Now plot the data relating to Income Threshold:

ggplot(adult, aes(x = Hours.Per.Week, y = Income.Threshold, fill = Sex)) +
  geom_boxplot() + 
  labs(x = "Hours per Week", y = "Income Threshold", title = "Income Threshold Given Hours per Week Across Genders")

this demonstrates that men tend to work longer hours and women need to work longer hours in order to earn above $50K.

ggplot(adult, aes(y = Income.Threshold, fill = Sex, x = Wage)) +
  geom_boxplot()

This demonstrates that wage has no bearing on Income Threshold, which is likely not true, there could be an issue with the data.

ggplot(adult, aes(x = Occupation, fill = Occupation, y = Wage)) +
  geom_col(position = 'dodge') +
  theme(axis.text.x = element_text(angle = 90, hjust = 1)) +
  guides(fill = FALSE) +
  labs(title = "Occupation and Salary")

ggplot(adult, aes(x = Education, fill = Education, y = Wage)) +
  geom_col(position = 'dodge') +
  theme(axis.text.x = element_text(angle = 90, hjust = 1)) +
  guides(fill = FALSE) + 
  labs(title = "Education and Salary")

This plot suggests that the less college you complete, the more money you will earn, again, there may be something awry with this data.

Aus Data

This data set has non descriptive features, for visual analytics this might be better because it allows for analysis without prejudice.

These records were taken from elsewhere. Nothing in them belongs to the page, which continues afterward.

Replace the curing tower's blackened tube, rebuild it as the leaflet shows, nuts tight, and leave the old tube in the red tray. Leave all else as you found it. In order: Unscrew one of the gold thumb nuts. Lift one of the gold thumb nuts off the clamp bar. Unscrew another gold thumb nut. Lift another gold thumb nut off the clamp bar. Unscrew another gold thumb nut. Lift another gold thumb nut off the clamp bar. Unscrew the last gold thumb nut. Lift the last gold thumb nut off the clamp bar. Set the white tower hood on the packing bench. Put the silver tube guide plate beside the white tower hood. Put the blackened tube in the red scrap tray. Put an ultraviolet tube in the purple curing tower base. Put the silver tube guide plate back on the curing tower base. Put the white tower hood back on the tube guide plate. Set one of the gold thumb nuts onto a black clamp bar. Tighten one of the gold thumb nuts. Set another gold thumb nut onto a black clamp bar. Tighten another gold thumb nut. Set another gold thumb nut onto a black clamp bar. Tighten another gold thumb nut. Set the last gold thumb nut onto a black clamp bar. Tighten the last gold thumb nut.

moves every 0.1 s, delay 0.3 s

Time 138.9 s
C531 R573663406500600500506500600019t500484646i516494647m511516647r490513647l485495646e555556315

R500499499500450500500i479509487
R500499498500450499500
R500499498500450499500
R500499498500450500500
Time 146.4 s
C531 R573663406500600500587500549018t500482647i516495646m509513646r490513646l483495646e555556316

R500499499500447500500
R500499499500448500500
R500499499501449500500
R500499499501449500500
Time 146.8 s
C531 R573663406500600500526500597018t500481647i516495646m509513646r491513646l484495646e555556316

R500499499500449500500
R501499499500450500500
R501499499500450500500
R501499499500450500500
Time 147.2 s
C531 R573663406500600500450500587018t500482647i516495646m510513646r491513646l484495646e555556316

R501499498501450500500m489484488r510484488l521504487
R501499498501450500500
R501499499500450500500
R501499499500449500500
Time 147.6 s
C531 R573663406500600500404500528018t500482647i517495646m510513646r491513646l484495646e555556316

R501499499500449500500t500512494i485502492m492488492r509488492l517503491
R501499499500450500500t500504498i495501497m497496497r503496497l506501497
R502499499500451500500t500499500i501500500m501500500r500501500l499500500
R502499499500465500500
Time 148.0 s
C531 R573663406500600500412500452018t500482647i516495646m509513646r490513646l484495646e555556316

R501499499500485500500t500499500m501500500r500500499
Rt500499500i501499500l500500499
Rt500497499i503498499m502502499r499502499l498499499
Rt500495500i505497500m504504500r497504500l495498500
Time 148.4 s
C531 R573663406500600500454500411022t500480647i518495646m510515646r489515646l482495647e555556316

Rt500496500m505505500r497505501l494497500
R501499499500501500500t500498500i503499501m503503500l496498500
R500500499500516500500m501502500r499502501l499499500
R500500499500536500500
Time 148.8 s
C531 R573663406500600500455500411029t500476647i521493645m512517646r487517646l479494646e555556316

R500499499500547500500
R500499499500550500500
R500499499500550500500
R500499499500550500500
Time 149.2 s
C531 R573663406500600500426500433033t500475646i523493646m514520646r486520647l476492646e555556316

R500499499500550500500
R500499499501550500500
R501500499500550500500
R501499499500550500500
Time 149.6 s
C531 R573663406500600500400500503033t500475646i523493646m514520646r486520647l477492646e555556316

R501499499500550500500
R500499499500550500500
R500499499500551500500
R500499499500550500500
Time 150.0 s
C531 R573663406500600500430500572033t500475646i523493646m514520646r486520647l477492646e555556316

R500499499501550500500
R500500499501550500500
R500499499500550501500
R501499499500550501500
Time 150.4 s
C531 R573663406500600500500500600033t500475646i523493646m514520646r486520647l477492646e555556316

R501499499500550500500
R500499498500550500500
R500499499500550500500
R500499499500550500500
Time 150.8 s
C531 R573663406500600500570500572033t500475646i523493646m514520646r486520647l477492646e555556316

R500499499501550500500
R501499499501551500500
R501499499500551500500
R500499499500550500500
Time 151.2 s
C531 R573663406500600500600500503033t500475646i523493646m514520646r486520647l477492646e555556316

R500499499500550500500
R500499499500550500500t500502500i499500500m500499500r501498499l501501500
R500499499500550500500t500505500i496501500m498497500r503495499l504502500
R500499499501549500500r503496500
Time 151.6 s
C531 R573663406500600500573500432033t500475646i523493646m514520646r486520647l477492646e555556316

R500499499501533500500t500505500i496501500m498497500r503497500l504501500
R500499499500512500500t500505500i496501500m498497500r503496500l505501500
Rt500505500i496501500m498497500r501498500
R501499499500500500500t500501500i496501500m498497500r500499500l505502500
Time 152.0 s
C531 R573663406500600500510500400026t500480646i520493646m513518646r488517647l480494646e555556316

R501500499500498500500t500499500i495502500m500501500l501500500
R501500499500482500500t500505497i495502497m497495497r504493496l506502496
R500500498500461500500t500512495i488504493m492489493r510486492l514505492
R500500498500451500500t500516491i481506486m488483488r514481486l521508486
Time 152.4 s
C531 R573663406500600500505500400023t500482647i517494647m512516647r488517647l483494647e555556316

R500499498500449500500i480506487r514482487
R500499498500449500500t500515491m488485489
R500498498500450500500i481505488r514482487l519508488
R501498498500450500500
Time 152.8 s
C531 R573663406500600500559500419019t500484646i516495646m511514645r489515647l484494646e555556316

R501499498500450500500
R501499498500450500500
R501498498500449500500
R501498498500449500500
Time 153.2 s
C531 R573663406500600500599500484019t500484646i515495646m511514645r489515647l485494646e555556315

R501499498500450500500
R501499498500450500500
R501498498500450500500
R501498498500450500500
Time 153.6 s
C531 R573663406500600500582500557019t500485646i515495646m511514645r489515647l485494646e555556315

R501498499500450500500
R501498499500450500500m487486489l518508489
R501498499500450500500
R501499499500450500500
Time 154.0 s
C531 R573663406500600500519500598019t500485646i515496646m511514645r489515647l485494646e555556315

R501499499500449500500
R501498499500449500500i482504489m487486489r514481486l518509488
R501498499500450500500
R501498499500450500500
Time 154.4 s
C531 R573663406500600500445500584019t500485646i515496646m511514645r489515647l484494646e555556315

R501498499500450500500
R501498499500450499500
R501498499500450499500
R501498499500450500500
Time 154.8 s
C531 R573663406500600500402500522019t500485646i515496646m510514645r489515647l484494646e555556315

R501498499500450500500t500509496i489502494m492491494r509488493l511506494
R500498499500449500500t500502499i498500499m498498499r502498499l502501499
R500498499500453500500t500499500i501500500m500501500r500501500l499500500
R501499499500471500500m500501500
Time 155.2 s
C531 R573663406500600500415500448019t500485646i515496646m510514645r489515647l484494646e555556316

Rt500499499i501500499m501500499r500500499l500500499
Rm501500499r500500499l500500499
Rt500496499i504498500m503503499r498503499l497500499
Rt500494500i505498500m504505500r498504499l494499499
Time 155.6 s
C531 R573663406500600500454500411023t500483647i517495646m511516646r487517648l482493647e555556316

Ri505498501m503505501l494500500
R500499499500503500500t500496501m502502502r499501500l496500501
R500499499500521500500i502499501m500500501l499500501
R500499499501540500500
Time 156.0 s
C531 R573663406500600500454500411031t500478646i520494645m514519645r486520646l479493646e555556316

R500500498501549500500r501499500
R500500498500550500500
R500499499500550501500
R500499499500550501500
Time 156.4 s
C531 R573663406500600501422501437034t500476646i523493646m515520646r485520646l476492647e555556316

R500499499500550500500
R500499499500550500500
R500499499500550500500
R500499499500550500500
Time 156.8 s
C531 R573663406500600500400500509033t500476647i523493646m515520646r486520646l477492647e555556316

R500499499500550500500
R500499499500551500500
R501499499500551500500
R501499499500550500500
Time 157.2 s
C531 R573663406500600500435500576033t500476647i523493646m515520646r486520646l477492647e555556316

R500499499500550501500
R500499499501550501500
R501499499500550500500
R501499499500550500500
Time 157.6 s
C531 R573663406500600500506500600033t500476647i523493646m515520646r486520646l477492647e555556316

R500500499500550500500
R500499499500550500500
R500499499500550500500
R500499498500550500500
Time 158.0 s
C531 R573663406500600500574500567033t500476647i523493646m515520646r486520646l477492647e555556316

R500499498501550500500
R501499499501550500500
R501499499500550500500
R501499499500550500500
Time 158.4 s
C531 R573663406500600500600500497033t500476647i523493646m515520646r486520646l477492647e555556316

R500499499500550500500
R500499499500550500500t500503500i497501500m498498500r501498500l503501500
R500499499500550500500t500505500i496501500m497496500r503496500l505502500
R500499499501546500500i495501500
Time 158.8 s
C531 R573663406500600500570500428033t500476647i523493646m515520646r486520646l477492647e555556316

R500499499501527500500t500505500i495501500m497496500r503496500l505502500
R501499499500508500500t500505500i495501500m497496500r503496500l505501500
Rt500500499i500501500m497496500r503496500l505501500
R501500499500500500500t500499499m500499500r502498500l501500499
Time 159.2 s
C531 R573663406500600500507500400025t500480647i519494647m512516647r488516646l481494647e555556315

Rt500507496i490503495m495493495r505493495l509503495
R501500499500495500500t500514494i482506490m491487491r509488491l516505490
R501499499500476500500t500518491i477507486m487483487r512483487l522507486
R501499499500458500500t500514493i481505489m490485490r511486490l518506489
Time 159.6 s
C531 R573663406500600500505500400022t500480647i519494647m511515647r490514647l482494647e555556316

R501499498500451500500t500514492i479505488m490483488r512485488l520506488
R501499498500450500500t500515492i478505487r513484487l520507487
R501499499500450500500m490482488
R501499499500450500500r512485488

The best thing to do is to use a correlation plot in order to determine which features are the most significant:

library(corrplot)

## corrplot 0.84 loaded

head(aus)

cor(aus) %>% corrplot(method = 'ellipse', type = 'upper')

from this we can tell that X0.3 and X0 are highly correlated, as are X0.1 and X0.2, there also appers to be weak negative correlation between x100 and X11.46, these can be represented by a scatter plot to better understand the behaviour, for example:

ggplot(aus, aes(x = X100, y = X11.46, col = factor(X1))) +
  geom_point() +
  guides(col = guide_legend(TeX("X_1"))) +
  labs(x = TeX("X_{100}"), y = TeX("X_{11.46}"))

DataMobile

The data can be inspected using str:

str(mob)

## 'data.frame':    205 obs. of  26 variables:
##  $ symboling        : int  3 3 1 2 2 2 1 1 1 0 ...
##  $ normalized.losses: chr  "?" "?" "?" "164" ...
##  $ make             : chr  "alfa-romero" "alfa-romero" "alfa-romero" "audi" ...
##  $ fuel.type        : chr  "gas" "gas" "gas" "gas" ...
##  $ aspiration       : chr  "std" "std" "std" "std" ...
##  $ num.of.doors     : chr  "two" "two" "two" "four" ...
##  $ body.style       : chr  "convertible" "convertible" "hatchback" "sedan" ...
##  $ drive.wheels     : chr  "rwd" "rwd" "rwd" "fwd" ...
##  $ engine.location  : chr  "front" "front" "front" "front" ...
##  $ wheel.base       : num  88.6 88.6 94.5 99.8 99.4 ...
##  $ length           : num  169 169 171 177 177 ...
##  $ width            : num  64.1 64.1 65.5 66.2 66.4 66.3 71.4 71.4 71.4 67.9 ...
##  $ height           : num  48.8 48.8 52.4 54.3 54.3 53.1 55.7 55.7 55.9 52 ...
##  $ curb.weight      : int  2548 2548 2823 2337 2824 2507 2844 2954 3086 3053 ...
##  $ engine.type      : chr  "dohc" "dohc" "ohcv" "ohc" ...
##  $ num.of.cylinders : chr  "four" "four" "six" "four" ...
##  $ engine.size      : int  130 130 152 109 136 136 136 136 131 131 ...
##  $ fuel.system      : chr  "mpfi" "mpfi" "mpfi" "mpfi" ...
##  $ bore             : chr  "3.47" "3.47" "2.68" "3.19" ...
##  $ stroke           : chr  "2.68" "2.68" "3.47" "3.40" ...
##  $ compression.ratio: num  9 9 9 10 8 8.5 8.5 8.5 8.3 7 ...
##  $ horsepower       : chr  "111" "111" "154" "102" ...
##  $ peak.rpm         : chr  "5000" "5000" "5000" "5500" ...
##  $ city.mpg         : int  21 21 19 24 18 19 19 19 17 16 ...
##  $ highway.mpg      : int  27 27 26 30 22 25 25 25 20 22 ...
##  $ price            : chr  "13495" "16500" "16500" "13950" ...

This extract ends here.